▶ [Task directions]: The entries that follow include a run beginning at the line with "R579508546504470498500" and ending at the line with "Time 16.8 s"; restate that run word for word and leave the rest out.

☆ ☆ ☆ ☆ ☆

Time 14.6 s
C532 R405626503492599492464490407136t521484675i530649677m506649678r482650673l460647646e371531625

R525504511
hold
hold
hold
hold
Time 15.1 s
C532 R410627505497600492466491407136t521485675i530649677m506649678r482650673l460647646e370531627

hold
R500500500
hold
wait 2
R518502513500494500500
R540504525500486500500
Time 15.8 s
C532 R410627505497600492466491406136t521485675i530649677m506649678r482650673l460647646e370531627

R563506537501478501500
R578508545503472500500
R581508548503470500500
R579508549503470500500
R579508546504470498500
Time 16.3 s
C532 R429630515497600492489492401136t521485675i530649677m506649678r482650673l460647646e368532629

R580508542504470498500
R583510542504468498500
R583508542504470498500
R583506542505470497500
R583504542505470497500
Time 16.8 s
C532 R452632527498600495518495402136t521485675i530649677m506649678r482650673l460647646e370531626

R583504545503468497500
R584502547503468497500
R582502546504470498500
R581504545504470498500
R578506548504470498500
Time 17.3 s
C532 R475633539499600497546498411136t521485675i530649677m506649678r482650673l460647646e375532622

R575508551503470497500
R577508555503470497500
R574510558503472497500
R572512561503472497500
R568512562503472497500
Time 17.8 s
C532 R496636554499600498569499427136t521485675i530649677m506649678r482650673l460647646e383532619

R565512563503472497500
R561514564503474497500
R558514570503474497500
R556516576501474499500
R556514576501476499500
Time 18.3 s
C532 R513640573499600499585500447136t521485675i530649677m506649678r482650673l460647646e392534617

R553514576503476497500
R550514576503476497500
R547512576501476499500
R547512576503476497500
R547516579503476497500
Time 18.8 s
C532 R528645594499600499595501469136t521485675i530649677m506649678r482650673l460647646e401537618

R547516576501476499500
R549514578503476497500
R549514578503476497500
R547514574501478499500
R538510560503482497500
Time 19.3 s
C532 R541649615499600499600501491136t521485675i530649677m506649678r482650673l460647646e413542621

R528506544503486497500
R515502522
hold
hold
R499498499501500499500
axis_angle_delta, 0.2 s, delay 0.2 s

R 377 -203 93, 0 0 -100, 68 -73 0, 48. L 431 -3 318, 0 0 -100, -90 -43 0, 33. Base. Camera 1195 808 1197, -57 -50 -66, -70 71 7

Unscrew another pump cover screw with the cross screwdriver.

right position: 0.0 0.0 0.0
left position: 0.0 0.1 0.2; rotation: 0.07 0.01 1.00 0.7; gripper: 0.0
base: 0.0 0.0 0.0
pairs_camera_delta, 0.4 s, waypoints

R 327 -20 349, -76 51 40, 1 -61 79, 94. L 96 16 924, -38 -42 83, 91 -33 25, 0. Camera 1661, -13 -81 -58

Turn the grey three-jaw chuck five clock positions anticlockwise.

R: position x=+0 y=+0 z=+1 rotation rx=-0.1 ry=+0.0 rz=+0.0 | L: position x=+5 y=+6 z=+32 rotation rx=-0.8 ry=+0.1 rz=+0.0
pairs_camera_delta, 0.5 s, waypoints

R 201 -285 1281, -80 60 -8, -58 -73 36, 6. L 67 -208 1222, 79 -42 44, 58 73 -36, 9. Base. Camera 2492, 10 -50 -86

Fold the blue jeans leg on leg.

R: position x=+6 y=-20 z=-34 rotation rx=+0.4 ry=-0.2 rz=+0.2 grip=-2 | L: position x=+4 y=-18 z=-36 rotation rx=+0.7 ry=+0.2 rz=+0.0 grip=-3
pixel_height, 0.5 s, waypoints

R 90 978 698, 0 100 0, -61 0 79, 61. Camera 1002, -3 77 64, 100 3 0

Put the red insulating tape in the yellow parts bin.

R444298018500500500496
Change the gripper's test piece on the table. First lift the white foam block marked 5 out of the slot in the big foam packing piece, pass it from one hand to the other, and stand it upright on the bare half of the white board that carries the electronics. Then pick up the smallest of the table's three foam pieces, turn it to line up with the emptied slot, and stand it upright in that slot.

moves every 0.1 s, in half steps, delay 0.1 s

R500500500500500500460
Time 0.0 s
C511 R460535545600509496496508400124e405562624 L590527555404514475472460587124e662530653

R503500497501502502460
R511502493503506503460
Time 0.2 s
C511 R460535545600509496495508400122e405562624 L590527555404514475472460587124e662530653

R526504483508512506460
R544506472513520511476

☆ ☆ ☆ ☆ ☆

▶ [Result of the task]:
R579508546504470498500
Time 16.3 s
C532 R429630515497600492489492401136t521485675i530649677m506649678r482650673l460647646e368532629

R580508542504470498500
R583510542504468498500
R583508542504470498500
R583506542505470497500
R583504542505470497500
Time 16.8 s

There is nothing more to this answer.